Mobile messaging services provider TynTec has just launched a new service which will allow major telecoms carriers to route voice calls to mobile phones directly to their destination network operator.

The new service, called Voice Network Query, will overcome the issue of onward routing of voice calls to ported mobile numbers, thus reducing the issue of excess network traffic generated by voice calls misrouted due to mobile number portability.

When a mobile user switches network but retains their current phone number, calls have traditionally been routed via the user’s former operator’s infrastructure, which then routes calls to the operator which now provides service to the customer.  This double handling of calls generates additional network traffic and transmission costs which, ultimately, are passed on to subscribers. With TynTec’s Voice Network Query, TynTec customers can check the actual network of a mobile number before routing the call, thus routing the voice call directly to the correct network and avoiding unnecessary network traffic.

TynTec is able to offer this unique service through its portfolio of deep-level (SS7) connections into the global mobile network.  Using their access directly into mobile operators, TynTec can query any mobile number to establish its home network, whichever operator that number might have originated on.

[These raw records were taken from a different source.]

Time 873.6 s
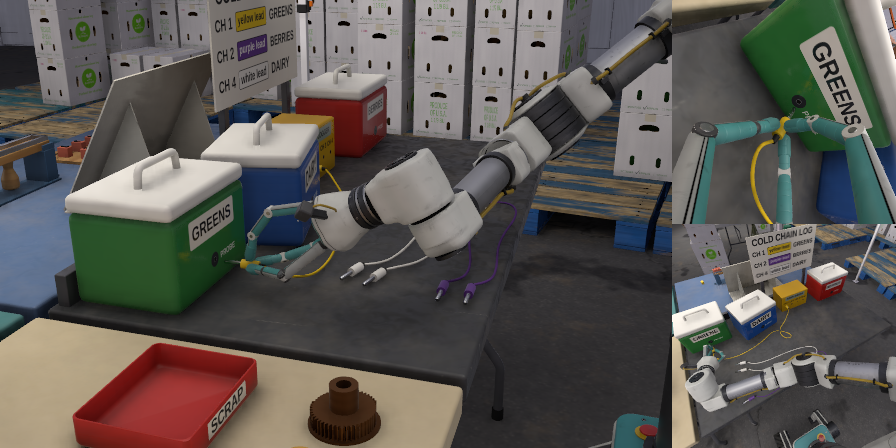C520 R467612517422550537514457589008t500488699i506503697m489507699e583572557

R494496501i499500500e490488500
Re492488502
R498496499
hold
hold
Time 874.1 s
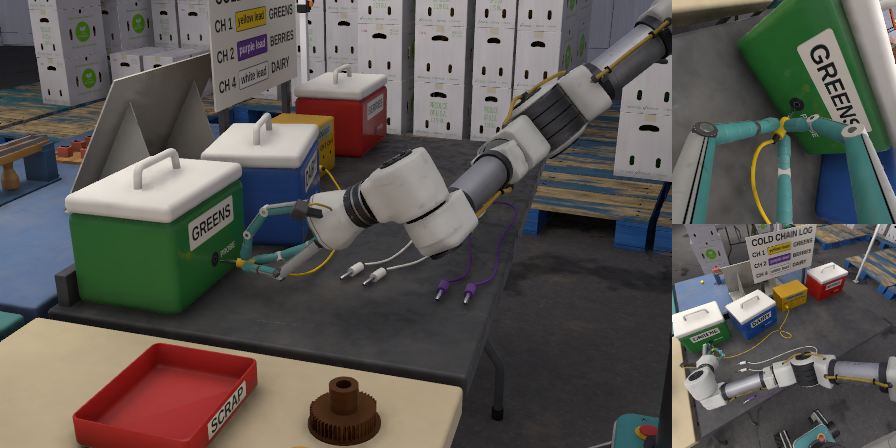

Michael Kowalzik, CEO, TynTec, said: ‘Mobile Number Portability is a great thing for consumers but has caused huge amounts of problems in the routing of voice calls and lack of tariff transparency for the subscriber.  Because mobile numbers are attached to a particular operator, when that number is ported onto a customer’s new operator, the routing process can become hugely complex.

‘Voice Network Query overcomes that problem with a simple and elegant solution – by ‘asking’ the phone what network its sitting on before routing the call it’s possible to connect directly to the right network without the hassle and cost of unnecessary connections through intermediary operators.”